If this was an experimental fighter, it was very experimental. The wings weren't solid, flat areas of metal to give lift, like most of the modern craft I'd seen in films or whatever. Each wing was made of half a dozen pieces moving against each other, twisting to let it keep flying while it raced low along a shopping street. And the joints didn't look like anything I'd expect a plane to have. Under the thin skin of metal, I could see like muscles flexing, sinews becoming taut under the surface. I couldn't make out what I was seeing. I wondered if it might be some kind of bird, and it was just large enough that I'd mistaken it for a plane. But as it passed overhead, maybe a dozen feet away, I could make out the clear outline of jet engines beneath each wing, and a dozen missiles suspended along its body. It had legs like a living thing, pulled in tight against its body, but at the end it had landing wheels, huge bulbous tyres, on an axle drilled through its talons.

I didn't know what I was looking at, whether I should think it's some high-tech miracle of surgical engineering, or something out of a nightmare. Probably both. Then I looked back at the other people milling around in panic, and I realised the thing must have been firing its weapons as it passed. I hadn't even heard over the scream of the people, and then the roar of the jets. But some of the ornamental trees in the street were on fire, there were craters in the cobbles, and some of the crying people were shrieking in pain as well as fear.

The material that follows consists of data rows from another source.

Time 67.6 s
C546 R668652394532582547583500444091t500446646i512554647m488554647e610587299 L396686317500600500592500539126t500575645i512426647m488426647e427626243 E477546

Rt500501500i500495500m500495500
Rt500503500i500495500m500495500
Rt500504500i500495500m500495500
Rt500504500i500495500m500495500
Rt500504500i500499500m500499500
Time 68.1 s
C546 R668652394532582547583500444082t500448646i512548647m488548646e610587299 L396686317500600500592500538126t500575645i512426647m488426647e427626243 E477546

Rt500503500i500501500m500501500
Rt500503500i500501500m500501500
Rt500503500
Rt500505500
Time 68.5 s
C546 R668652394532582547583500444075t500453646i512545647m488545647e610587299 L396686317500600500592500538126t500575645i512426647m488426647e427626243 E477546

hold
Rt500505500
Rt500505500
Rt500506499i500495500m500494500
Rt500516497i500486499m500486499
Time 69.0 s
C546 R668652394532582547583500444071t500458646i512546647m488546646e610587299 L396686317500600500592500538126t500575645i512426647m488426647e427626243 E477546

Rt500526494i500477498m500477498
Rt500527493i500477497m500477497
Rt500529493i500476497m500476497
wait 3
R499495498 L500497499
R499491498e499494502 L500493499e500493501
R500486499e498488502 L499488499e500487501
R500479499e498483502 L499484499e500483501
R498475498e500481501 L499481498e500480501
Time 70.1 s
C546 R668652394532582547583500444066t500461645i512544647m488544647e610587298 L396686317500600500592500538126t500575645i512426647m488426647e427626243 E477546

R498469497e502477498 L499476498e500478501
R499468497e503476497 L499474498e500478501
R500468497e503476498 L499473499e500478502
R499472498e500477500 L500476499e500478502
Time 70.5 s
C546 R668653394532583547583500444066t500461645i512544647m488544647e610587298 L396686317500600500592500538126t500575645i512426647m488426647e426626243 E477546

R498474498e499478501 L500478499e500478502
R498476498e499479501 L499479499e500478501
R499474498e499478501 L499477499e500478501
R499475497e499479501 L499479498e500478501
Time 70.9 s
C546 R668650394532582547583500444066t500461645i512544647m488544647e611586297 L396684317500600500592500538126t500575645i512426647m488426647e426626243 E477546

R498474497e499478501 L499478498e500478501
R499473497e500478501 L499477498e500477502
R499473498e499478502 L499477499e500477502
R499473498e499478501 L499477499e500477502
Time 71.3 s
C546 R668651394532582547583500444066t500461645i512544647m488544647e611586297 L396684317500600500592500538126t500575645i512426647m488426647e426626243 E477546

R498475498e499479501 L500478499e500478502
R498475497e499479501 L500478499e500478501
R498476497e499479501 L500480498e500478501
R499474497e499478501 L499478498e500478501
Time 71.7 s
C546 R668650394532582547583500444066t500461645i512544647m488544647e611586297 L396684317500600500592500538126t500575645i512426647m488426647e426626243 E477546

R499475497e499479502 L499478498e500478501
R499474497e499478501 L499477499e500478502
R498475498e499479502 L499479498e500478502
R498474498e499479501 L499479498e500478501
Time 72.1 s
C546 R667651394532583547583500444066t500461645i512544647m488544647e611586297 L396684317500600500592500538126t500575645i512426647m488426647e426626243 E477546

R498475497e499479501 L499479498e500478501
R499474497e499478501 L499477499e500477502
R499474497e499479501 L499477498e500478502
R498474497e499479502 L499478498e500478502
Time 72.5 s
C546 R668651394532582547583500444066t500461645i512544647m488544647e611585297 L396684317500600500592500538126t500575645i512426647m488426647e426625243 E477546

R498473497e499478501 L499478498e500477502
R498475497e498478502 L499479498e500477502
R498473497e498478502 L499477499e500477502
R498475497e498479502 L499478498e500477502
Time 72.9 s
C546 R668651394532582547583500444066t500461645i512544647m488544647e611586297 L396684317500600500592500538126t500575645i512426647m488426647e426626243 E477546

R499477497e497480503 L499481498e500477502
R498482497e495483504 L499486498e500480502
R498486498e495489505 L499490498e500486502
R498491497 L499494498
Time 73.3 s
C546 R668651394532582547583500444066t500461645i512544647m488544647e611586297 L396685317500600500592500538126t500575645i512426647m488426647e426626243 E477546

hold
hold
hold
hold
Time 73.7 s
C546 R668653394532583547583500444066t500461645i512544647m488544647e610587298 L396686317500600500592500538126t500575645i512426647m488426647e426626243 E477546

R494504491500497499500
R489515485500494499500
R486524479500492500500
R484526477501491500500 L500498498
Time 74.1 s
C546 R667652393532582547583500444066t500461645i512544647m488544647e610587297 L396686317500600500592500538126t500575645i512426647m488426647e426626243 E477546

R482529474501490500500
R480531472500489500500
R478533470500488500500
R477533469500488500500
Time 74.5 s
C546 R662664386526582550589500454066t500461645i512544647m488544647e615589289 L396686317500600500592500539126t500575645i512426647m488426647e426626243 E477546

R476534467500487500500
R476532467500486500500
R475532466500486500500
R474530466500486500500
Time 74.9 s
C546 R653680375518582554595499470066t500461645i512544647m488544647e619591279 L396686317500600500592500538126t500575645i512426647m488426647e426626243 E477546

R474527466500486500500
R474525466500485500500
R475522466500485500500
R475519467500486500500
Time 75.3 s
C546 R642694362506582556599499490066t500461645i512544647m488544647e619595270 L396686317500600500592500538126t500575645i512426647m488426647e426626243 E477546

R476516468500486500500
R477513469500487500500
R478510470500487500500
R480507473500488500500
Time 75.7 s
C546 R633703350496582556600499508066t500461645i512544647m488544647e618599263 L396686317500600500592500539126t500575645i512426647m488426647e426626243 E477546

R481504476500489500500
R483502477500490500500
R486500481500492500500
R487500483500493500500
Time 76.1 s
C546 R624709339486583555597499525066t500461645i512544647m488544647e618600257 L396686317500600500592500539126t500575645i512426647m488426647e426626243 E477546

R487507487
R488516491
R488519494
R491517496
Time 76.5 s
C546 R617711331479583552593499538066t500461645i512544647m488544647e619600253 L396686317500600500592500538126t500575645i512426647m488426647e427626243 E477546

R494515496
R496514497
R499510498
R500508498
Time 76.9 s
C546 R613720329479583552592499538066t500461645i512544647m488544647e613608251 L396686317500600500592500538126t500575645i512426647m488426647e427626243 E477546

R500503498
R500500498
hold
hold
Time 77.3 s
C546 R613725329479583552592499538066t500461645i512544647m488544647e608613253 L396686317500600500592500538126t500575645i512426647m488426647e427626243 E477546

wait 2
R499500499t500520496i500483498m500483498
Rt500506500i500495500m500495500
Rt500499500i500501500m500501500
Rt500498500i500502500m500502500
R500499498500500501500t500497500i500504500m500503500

The jet, the bird or whatever – and I still don't know how much of that was real, or which parts were hallucinated – was at the far end of the street now, banking around the corner into Chemistry Avenue. I pulled myself together enough to stand, and went to see if I could help any of the injured people. My first aid knowledge was basic, but better than nothing, and I knew my natural charisma would help when surrounded by people panicking. I couldn't call an ambulance, of course, there was no cell signal. They'd probably cut it off before they arrived. So we all just pitched in together, doing what we could to help the people that needed it.